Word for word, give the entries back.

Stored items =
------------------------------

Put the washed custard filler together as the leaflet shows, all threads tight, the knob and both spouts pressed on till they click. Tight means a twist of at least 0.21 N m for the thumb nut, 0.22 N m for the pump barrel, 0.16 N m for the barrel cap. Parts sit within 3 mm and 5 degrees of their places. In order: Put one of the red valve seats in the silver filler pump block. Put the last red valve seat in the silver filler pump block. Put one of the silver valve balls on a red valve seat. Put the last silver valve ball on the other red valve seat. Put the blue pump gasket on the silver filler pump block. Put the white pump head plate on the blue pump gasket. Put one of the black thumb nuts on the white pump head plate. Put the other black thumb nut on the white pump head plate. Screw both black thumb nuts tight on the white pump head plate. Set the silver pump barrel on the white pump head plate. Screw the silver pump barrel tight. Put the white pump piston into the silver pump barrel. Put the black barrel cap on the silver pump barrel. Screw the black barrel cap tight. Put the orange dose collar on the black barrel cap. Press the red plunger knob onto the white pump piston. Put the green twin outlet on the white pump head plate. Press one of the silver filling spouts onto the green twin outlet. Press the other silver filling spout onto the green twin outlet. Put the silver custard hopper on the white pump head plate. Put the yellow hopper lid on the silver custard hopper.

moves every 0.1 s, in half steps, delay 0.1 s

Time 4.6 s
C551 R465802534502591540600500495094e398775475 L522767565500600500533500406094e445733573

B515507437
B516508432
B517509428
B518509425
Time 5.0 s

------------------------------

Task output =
Put the washed custard filler together as the leaflet shows, all threads tight, the knob and both spouts pressed on till they click. Tight means a twist of at least 0.21 N m for the thumb nut, 0.22 N m for the pump barrel, 0.16 N m for the barrel cap. Parts sit within 3 mm and 5 degrees of their places. In order: Put one of the red valve seats in the silver filler pump block. Put the last red valve seat in the silver filler pump block. Put one of the silver valve balls on a red valve seat. Put the last silver valve ball on the other red valve seat. Put the blue pump gasket on the silver filler pump block. Put the white pump head plate on the blue pump gasket. Put one of the black thumb nuts on the white pump head plate. Put the other black thumb nut on the white pump head plate. Screw both black thumb nuts tight on the white pump head plate. Set the silver pump barrel on the white pump head plate. Screw the silver pump barrel tight. Put the white pump piston into the silver pump barrel. Put the black barrel cap on the silver pump barrel. Screw the black barrel cap tight. Put the orange dose collar on the black barrel cap. Press the red plunger knob onto the white pump piston. Put the green twin outlet on the white pump head plate. Press one of the silver filling spouts onto the green twin outlet. Press the other silver filling spout onto the green twin outlet. Put the silver custard hopper on the white pump head plate. Put the yellow hopper lid on the silver custard hopper.

moves every 0.1 s, in half steps, delay 0.1 s

Time 4.6 s
C551 R465802534502591540600500495094e398775475 L522767565500600500533500406094e445733573

B515507437
B516508432
B517509428
B518509425
Time 5.0 s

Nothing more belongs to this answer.